Hepatic steatosis (HS) was evaluated using ultrasonographic criteria. Hepatic ultrasound is a sensitive procedure for detecting liver fat (sensitivity 91–100, specificity 93–100) [13]. The severity of echogenicity was graded as follows: grade 0, normal echogenicity; grade 1, slight, diffuse increase in fine echoes in liver parenchyma with normal visualization of diaphragm and intrahepatic vessel borders; grade 2, moderate, diffuse increase in fine echoes with slightly impaired visualization of intrahepatic vessels and diaphragm; grade 3, marked increase in fine echoes with poor or nonvisualization of the intrahepatic vessel borders, diaphragm, and posterior right lobe of the liver.
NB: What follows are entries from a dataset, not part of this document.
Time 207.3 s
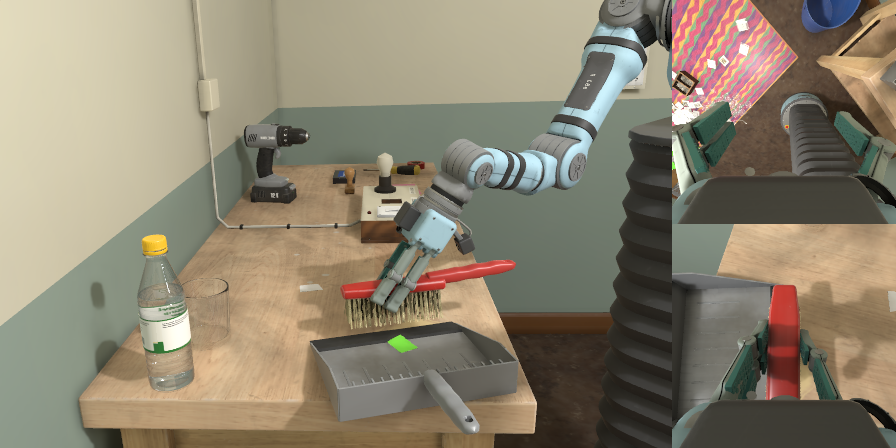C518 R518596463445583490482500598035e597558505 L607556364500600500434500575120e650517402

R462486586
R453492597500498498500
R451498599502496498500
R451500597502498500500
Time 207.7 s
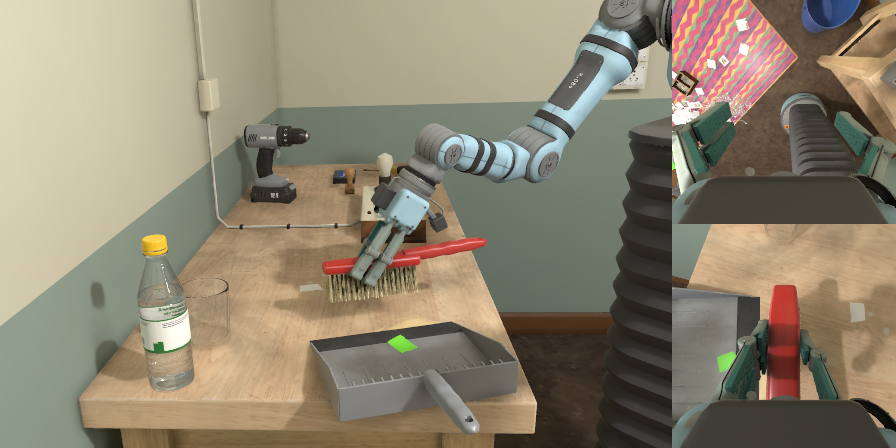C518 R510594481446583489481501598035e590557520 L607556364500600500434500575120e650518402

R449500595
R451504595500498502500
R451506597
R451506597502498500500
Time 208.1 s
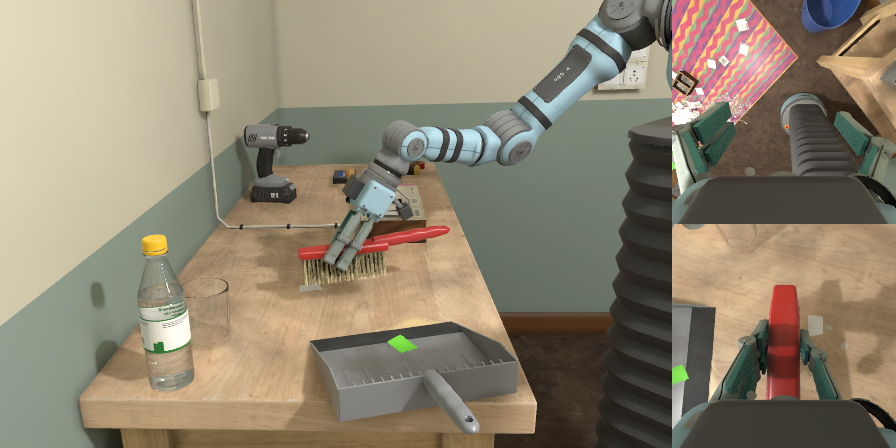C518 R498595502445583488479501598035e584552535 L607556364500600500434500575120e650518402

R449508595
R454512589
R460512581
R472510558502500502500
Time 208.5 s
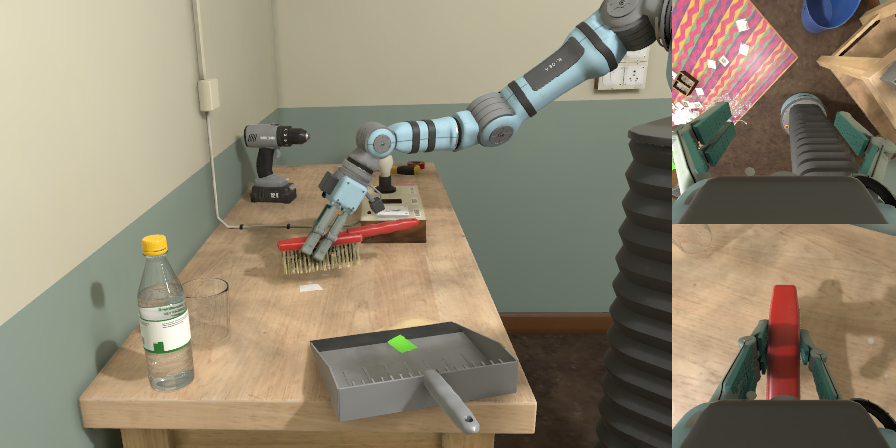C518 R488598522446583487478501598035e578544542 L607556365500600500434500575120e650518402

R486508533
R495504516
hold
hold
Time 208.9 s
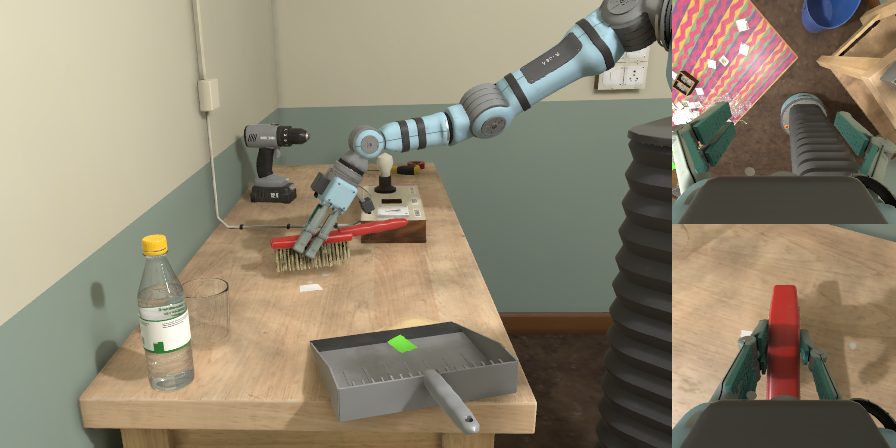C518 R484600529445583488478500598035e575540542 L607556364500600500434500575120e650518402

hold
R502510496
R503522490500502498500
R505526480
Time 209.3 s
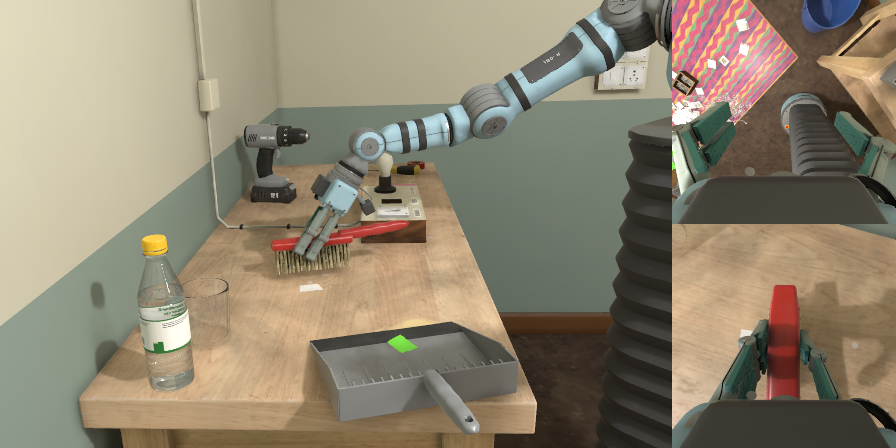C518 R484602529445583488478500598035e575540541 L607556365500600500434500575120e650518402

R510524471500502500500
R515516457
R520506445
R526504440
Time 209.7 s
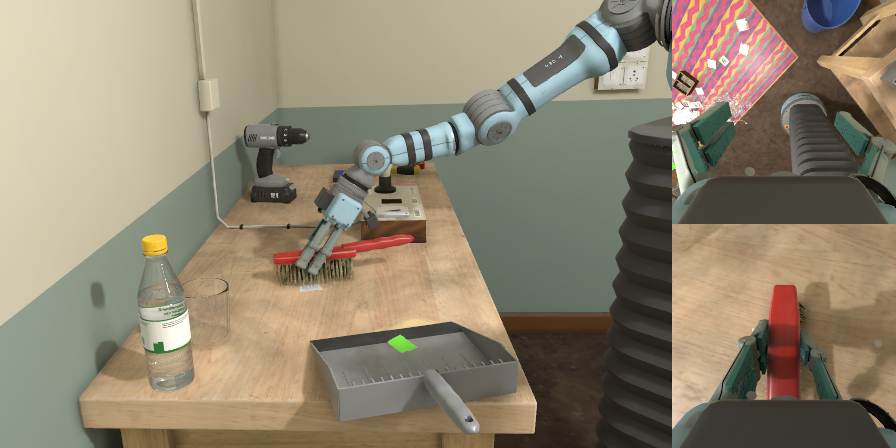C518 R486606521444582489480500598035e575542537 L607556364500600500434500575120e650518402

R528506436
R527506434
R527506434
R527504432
Estimated glomerular filtration rate (eGFR) was made according to CKD-EPI equation [14]. The CKD-EPI equation, expressed as a single equation, is: GFR = 141 X min(Scr/κ,1)α X max(Scr/κ,1)-1.209 X 0.993Age X 1.018 [if female] X 1.159 [if black].
Randomization
Independently done computer randomization was used to allocate numbers and divide the patients into two groups. Randomization was done by block design to ensure equal numbers in each group for every 4 subjects recruited.
Diet
All patients received nutrition counseling (NGLCD or LFD) in individual sessions every week in the first 6 months and every month thereafter until 12 months, with biological reevaluation at 6 and 12 months. All patients were required to submit a food journal at the baseline visit (before group allocation), as well as subsequent journals prior to the 6 month, 12 month, and each monthly visit. The food journal covers a 4 day period that includes 2 working days and 2 free days/weekend. Foods were measured using standard measuring cups and spoons and weight for 100 g; the input accuracy of the food journals was confirmed by using food-frequency questionnaires.
No supplements were allowed in this period. Patients who missed more than 30% of dietitian appointments or did not complete the food journals were considered noncompliant and were excluded from final analysis.
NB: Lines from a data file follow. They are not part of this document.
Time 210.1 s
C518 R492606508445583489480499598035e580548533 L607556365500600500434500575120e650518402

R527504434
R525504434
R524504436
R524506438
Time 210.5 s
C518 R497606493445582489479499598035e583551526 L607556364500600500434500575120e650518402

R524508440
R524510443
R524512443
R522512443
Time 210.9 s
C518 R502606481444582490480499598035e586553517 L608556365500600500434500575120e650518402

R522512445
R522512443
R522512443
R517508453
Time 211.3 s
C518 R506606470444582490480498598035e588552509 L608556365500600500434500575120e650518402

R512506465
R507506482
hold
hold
Macronutrient intake was calculated using the United States Department of Agriculture's food database (National Nutrient Database for Standard Reference, Release 16–1 and 17, Release dates July 2003 and 2004, Beltsville, MD) [15].
Subjects were required to limit alcohol intake to <20 g/week during the intervention period. Alcohol intake was averaged and recorded as grams per week.
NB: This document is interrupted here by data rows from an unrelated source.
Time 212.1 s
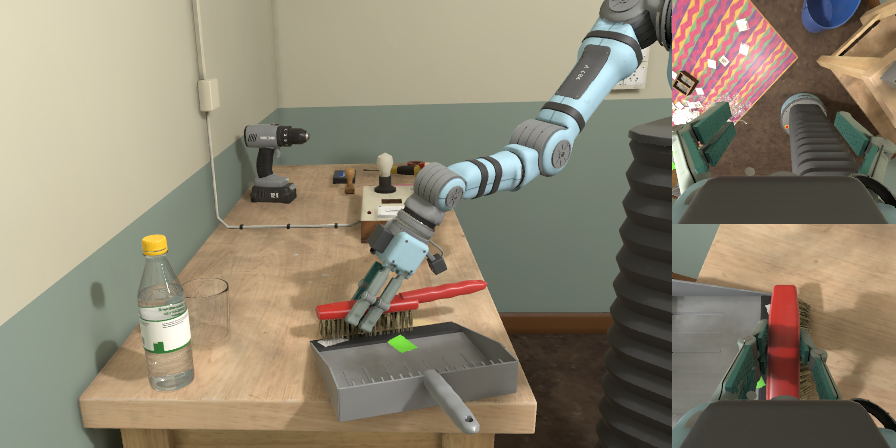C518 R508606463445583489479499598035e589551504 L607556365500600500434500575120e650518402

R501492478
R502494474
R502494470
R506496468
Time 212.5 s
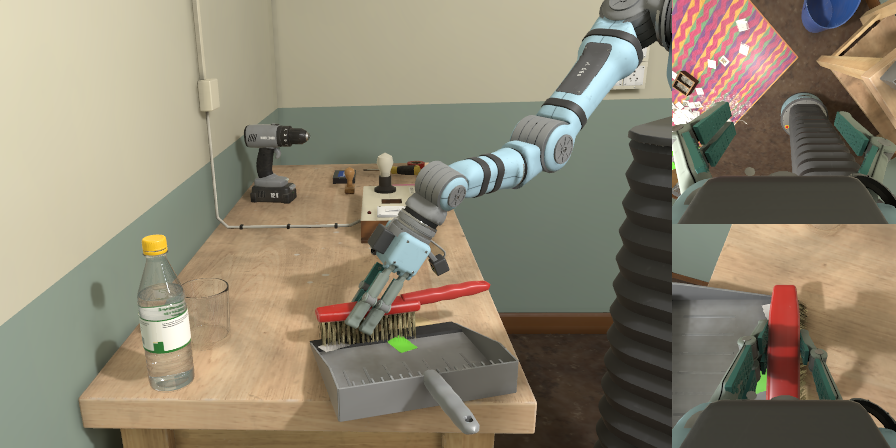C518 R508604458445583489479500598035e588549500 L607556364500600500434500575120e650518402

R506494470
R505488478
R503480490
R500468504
Normoglucidic low-calorie diet
Dietitian doctors instructed participants to follow a diet comprising approximately 50-60% of daily caloric intake from carbohydrates [16], 25-35% of total calories from fat (less than 7% of total calories from saturated fat, less than 1% trans fatty acids, 10% monounsaturated fatty acids, 5-10% polyunsaturated fatty acids (PUFAs) and less than 300 mg cholesterol per day), proteins 15% of total calories (1.0 to 1.2 g/kg/day) [17], and <5% of caloric intake from simple sugars. Nutrient-rich choices that included whole grains, vegetables and fruit were prioritized. NGLCD was defined as a normoglucidic, normolipidic, normoproteic, low-calorie diet (100–500 kcal less than estimated energy needs).
Low-fat diet
Restriction of fat intake to 20% of total daily energy uptake with avoidance of trans-fat and saturated fat, up to 20% of the total calories from proteins and 60-65% carbohydrates. Further recommendation included increasing fibre uptake to 30 g per day, and avoiding liquid mono- and disaccharides. Moreover, patients were advised to consume at least 250 to 300 g of fruits, 125 to 150 g of vegetables, and 25 to 50 g of walnuts per day; in addition, they were also encouraged to consume 400 g of whole grains (rice, maize, and wheat) daily and to increase their consumption of olive oil. Compared with normoglucidic low-calorie diet, low-fat diet was defined by a low intake of fat (up to 20% of caloric intake), increased carbohydrate intake up to 60-65% of daily caloric intake, increased fiber intake (30 g/day), and protein intake up to 20%.
Physical activity
A healthy lifestyle includes regular physical activity (PA). Regular physical activity included 30 minutes of moderate intensity physical activities (e.g. brisk walking, jogging, cycling) for 3–7 days a week, recommended for persons with hepatitis C virus infection without advanced cirrhosis or other metabolic complications [18].
Energy needs
A high-energy diet is normally recommended for HCV-infected persons [19,20]. Measured energy needs of patients with HCV infection, even in the absence of cirrhosis, are on average higher per unit of lean body mass than the needs of healthy individuals [21]. The following provides two reasonable estimates of energy needs for patients undergoing physiological stress, such as those with infection: 25 to 40 kcal/kg, based on dry weight or an adjusted ideal weight [22] or add 20% to 40% to basal energy expenditure (BEE) using the Harris-Benedict equation [23].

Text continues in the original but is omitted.